— Сколь ни говорю с альвами, всё убеждаюсь, что дураков среди вас нет, — император смерил его цепким тяжёлым взглядом. — Не рождаются, али повымерли давно?
— Перебили их — за столько-то лет, — честно ответил альв.
— Хорошо стало?
— Не уверен. Когда кругом слишком много умных, тоже плохо.
— Вот и я так думаю, что всему мера надобна, — как-то немного двусмысленно проговорил государь, и продолжал уже куда серьёзнее. — Из Синода весточку мне передали, скоро письму разводному быть. Понимаешь, что это означает лично для тебя?
— Понимаю, Пётр Алексеевич, — князь невольно ощутил печаль. — Сестра слишком умна, чтобы даром кормить родственников от казны и тем злить народ. Я догадывался о том.
— И оттого проект свой гилянский затеял?
— Именно. Я не вернусь ко двору, не заслужив сей милости по праву.
— А прочие?
— Прочие поймут сами, они тоже не дураки.
Тяжёлый, почти физически ощутимый взгляд государя сделался теплее.
— Ты изменился, крестник, — сказал он. — Ранее глаз поднять не смел, целые кружева из слов выплетал.
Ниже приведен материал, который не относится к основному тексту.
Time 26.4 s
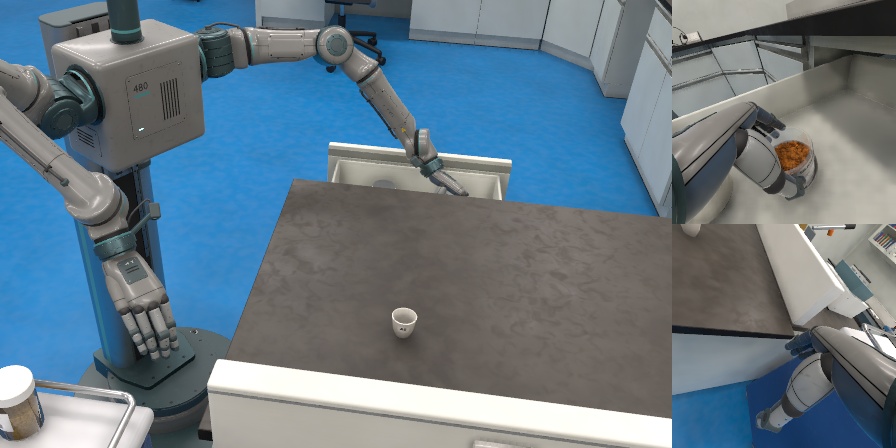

На прочих глядел, как на навоз. Теперь, вижу, совсем у нас освоился. Не наглеешь — тоже хорошо. Может, скажешь, что тебя изменило?
— Я учился у всех, кого узнал за этот неполный год, — признался князь. — В том числе и у вас.
— Какой же урок извлёк?
— Гордыня — смертный грех, — с улыбкой, глядя своему крёстному в глаза, ответил альв. — Так уверяет Священное писание. Лично я сделал вывод, что гордыня — мать всех грехов. Вот, пожалуй, то, что изменило меня сильнее всего.
— А. Тут ты прав, — государь с глухим стуком открыл дверцу низенького шкафчика, стоявшего по правую руку. — Россия-матушка из кого хошь грех сей вышибет. До недавней поры думал, что я один такой, с кем она не совладала. Вот, глянь-ка, — он вынул из шкафчика и водрузил на стол плоскодонную немецкую корзинку, плотно уставленную бутылочками и горшочками с привязанными к горлышкам бумажками. — Видишь, чем я жив отныне? Ем по часам, почти одно постное, микстурами по уши заливаюсь. Тошно, а терплю. В молодости нагрешил, теперь отвечаю.
Лицом, голосом, интонацией, да и всем своим видом он сейчас являл собой живую аллегорию отвращения и подспудного гнева. Само собой, в поедании постных кашек вместо хорошо прожаренного куска мяса и питии микстур вместо вина приятного мало. Альв тихо порадовался, что Пётр Алексеевич, побывав на пороге смерти, понял одну простую истину: ему не двадцать пять лет, а пятьдесят два года. В конце мая[29] будет пятьдесят три. Для человека его рода занятий, обладающего такой коллекцией предосудительных привычек и недолеченных болезней, возраст более чем внушительный. Ему действительно придётся всю оставшуюся жизнь сидеть на лекарствах и не допускать даже мысли о нарушении строгого распорядка. Но князь крепко сомневался, что причиной тому была жалость к самому себе.